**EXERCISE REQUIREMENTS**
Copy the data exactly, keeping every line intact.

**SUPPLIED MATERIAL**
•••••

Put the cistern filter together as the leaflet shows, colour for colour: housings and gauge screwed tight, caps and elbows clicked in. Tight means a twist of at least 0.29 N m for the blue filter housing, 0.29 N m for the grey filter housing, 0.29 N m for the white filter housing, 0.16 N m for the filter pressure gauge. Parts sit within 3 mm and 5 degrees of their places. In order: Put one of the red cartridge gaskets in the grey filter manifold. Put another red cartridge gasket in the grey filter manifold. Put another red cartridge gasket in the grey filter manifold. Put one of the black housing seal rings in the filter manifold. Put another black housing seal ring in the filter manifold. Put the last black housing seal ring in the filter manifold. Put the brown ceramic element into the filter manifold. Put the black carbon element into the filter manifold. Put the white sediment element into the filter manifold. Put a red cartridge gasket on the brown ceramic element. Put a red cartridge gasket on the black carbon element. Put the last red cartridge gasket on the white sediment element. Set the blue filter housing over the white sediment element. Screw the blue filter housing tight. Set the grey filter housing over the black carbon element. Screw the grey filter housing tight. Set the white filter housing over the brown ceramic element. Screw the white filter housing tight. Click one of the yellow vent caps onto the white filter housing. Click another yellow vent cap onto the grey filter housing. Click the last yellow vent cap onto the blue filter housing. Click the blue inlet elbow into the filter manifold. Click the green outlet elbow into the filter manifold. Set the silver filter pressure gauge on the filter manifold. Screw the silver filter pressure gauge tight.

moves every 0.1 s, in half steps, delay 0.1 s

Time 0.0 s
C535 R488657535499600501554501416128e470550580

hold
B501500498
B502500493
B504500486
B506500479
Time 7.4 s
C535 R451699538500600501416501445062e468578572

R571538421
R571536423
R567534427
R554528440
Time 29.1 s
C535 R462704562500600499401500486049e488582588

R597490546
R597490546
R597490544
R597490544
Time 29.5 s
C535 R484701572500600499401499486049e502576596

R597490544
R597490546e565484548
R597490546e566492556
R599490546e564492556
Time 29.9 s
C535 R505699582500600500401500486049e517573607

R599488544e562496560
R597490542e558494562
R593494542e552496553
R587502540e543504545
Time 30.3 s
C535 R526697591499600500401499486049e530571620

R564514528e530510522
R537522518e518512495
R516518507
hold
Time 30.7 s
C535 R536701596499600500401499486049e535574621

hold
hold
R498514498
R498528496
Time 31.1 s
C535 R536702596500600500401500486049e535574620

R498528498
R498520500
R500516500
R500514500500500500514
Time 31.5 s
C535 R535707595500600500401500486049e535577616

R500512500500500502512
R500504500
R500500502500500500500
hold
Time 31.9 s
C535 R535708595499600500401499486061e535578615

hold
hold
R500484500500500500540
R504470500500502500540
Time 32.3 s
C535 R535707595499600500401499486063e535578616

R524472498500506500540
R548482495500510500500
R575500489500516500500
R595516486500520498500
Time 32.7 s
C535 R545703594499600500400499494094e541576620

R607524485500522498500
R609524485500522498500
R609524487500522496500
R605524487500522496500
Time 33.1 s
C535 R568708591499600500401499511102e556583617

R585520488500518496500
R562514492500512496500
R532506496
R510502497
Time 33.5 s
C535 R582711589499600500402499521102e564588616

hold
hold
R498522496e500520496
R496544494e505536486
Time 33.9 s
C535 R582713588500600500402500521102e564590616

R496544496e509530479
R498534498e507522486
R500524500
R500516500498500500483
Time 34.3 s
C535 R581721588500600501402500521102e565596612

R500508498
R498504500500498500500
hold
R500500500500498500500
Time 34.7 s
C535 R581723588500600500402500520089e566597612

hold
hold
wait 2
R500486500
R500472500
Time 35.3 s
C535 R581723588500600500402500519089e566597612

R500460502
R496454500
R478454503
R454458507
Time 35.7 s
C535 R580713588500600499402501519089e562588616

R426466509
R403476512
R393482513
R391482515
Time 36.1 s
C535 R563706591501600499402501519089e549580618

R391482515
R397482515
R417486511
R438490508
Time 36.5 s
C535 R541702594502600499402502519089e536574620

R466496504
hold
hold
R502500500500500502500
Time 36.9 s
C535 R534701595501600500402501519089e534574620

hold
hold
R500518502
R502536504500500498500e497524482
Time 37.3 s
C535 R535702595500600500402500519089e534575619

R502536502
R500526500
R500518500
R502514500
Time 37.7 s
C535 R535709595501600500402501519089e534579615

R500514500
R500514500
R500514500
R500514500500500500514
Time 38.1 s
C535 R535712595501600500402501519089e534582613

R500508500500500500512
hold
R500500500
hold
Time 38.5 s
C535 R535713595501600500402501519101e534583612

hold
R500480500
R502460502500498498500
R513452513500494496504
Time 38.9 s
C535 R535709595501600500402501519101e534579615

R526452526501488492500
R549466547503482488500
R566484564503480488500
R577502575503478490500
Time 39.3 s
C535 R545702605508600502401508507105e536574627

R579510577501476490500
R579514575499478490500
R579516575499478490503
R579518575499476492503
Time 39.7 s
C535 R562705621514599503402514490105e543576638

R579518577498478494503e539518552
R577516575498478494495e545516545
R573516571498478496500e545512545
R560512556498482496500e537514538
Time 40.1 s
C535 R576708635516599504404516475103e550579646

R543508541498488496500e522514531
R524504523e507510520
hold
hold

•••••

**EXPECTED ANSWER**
Put the cistern filter together as the leaflet shows, colour for colour: housings and gauge screwed tight, caps and elbows clicked in. Tight means a twist of at least 0.29 N m for the blue filter housing, 0.29 N m for the grey filter housing, 0.29 N m for the white filter housing, 0.16 N m for the filter pressure gauge. Parts sit within 3 mm and 5 degrees of their places. In order: Put one of the red cartridge gaskets in the grey filter manifold. Put another red cartridge gasket in the grey filter manifold. Put another red cartridge gasket in the grey filter manifold. Put one of the black housing seal rings in the filter manifold. Put another black housing seal ring in the filter manifold. Put the last black housing seal ring in the filter manifold. Put the brown ceramic element into the filter manifold. Put the black carbon element into the filter manifold. Put the white sediment element into the filter manifold. Put a red cartridge gasket on the brown ceramic element. Put a red cartridge gasket on the black carbon element. Put the last red cartridge gasket on the white sediment element. Set the blue filter housing over the white sediment element. Screw the blue filter housing tight. Set the grey filter housing over the black carbon element. Screw the grey filter housing tight. Set the white filter housing over the brown ceramic element. Screw the white filter housing tight. Click one of the yellow vent caps onto the white filter housing. Click another yellow vent cap onto the grey filter housing. Click the last yellow vent cap onto the blue filter housing. Click the blue inlet elbow into the filter manifold. Click the green outlet elbow into the filter manifold. Set the silver filter pressure gauge on the filter manifold. Screw the silver filter pressure gauge tight.

moves every 0.1 s, in half steps, delay 0.1 s

Time 0.0 s
C535 R488657535499600501554501416128e470550580

hold
B501500498
B502500493
B504500486
B506500479
Time 7.4 s
C535 R451699538500600501416501445062e468578572

R571538421
R571536423
R567534427
R554528440
Time 29.1 s
C535 R462704562500600499401500486049e488582588

R597490546
R597490546
R597490544
R597490544
Time 29.5 s
C535 R484701572500600499401499486049e502576596

R597490544
R597490546e565484548
R597490546e566492556
R599490546e564492556
Time 29.9 s
C535 R505699582500600500401500486049e517573607

R599488544e562496560
R597490542e558494562
R593494542e552496553
R587502540e543504545
Time 30.3 s
C535 R526697591499600500401499486049e530571620

R564514528e530510522
R537522518e518512495
R516518507
hold
Time 30.7 s
C535 R536701596499600500401499486049e535574621

hold
hold
R498514498
R498528496
Time 31.1 s
C535 R536702596500600500401500486049e535574620

R498528498
R498520500
R500516500
R500514500500500500514
Time 31.5 s
C535 R535707595500600500401500486049e535577616

R500512500500500502512
R500504500
R500500502500500500500
hold
Time 31.9 s
C535 R535708595499600500401499486061e535578615

hold
hold
R500484500500500500540
R504470500500502500540
Time 32.3 s
C535 R535707595499600500401499486063e535578616

R524472498500506500540
R548482495500510500500
R575500489500516500500
R595516486500520498500
Time 32.7 s
C535 R545703594499600500400499494094e541576620

R607524485500522498500
R609524485500522498500
R609524487500522496500
R605524487500522496500
Time 33.1 s
C535 R568708591499600500401499511102e556583617

R585520488500518496500
R562514492500512496500
R532506496
R510502497
Time 33.5 s
C535 R582711589499600500402499521102e564588616

hold
hold
R498522496e500520496
R496544494e505536486
Time 33.9 s
C535 R582713588500600500402500521102e564590616

R496544496e509530479
R498534498e507522486
R500524500
R500516500498500500483
Time 34.3 s
C535 R581721588500600501402500521102e565596612

R500508498
R498504500500498500500
hold
R500500500500498500500
Time 34.7 s
C535 R581723588500600500402500520089e566597612

hold
hold
wait 2
R500486500
R500472500
Time 35.3 s
C535 R581723588500600500402500519089e566597612

R500460502
R496454500
R478454503
R454458507
Time 35.7 s
C535 R580713588500600499402501519089e562588616

R426466509
R403476512
R393482513
R391482515
Time 36.1 s
C535 R563706591501600499402501519089e549580618

R391482515
R397482515
R417486511
R438490508
Time 36.5 s
C535 R541702594502600499402502519089e536574620

R466496504
hold
hold
R502500500500500502500
Time 36.9 s
C535 R534701595501600500402501519089e534574620

hold
hold
R500518502
R502536504500500498500e497524482
Time 37.3 s
C535 R535702595500600500402500519089e534575619

R502536502
R500526500
R500518500
R502514500
Time 37.7 s
C535 R535709595501600500402501519089e534579615

R500514500
R500514500
R500514500
R500514500500500500514
Time 38.1 s
C535 R535712595501600500402501519089e534582613

R500508500500500500512
hold
R500500500
hold
Time 38.5 s
C535 R535713595501600500402501519101e534583612

hold
R500480500
R502460502500498498500
R513452513500494496504
Time 38.9 s
C535 R535709595501600500402501519101e534579615

R526452526501488492500
R549466547503482488500
R566484564503480488500
R577502575503478490500
Time 39.3 s
C535 R545702605508600502401508507105e536574627

R579510577501476490500
R579514575499478490500
R579516575499478490503
R579518575499476492503
Time 39.7 s
C535 R562705621514599503402514490105e543576638

R579518577498478494503e539518552
R577516575498478494495e545516545
R573516571498478496500e545512545
R560512556498482496500e537514538
Time 40.1 s
C535 R576708635516599504404516475103e550579646

R543508541498488496500e522514531
R524504523e507510520
hold
hold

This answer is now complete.